I don't know how you can think this is correct. The term "continuity equation for X" means specifically the equation that states that the divergence of X is 0. The equation that states that the divergence of the SET is 0 is, by definition, the continuity equation for the SET.

I think that you are confusing the continuity equation with the conserved quantity. For instance, neither charge density nor current density (the four current) is conserved, charge is conserved. The continuity of the four current is the law for local conservation of charge. Note that the continuous quantity, four current, is a vector even though the conserved quantity, charge, is a scalar. Similarly, the conservation of four-momentum (a vector) is locally expressed as the continuity of the SET (a tensor of rank 2).

If pressure drops rapidly to zero that changes the balance of forces so the rate of change of momentum will change abruptly too, but as far as I can see that doesn't affect the SET immediately.

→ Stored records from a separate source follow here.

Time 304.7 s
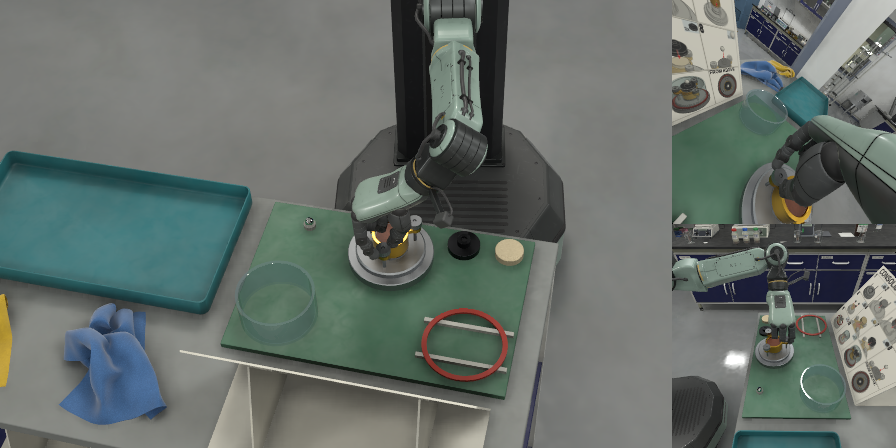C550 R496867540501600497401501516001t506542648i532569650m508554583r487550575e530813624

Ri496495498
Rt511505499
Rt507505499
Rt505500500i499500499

If you would like to get an intuitive feel for the continuity of the SET then I would recommend this lecture from about 16 minutes on:


Basically, if you think about drawing a little 4D box around some small volume of spacetime, the continuity equation says that any energy that goes in one side of the box must go out another side (and similarly with momentum). For example, energy going in the bottom is energy density. If it goes out the top then it has just stayed as energy density. However, instead it could go out one of the sides, in which case it is an energy flux, i.e. energy which has flowed elsewhere. Energy is locally conserved because it cannot just disappear inside the box, if it goes in then it must also go out either the top or one of the sides (and similarly with momentum).

 

[Jonathan Scott]

You should pay attention then. Usually when multiple knowledgeable people are telling you the same thing it is a pretty good indication that it is important. I think that your misunderstanding of the SET and its continuity is the source of your confusion regarding pressure.

This is not helpful and not very polite. The subject has already been discussed. There is no law of conservation of pressure, and I've been familiar with continuity equations for something like 45 years.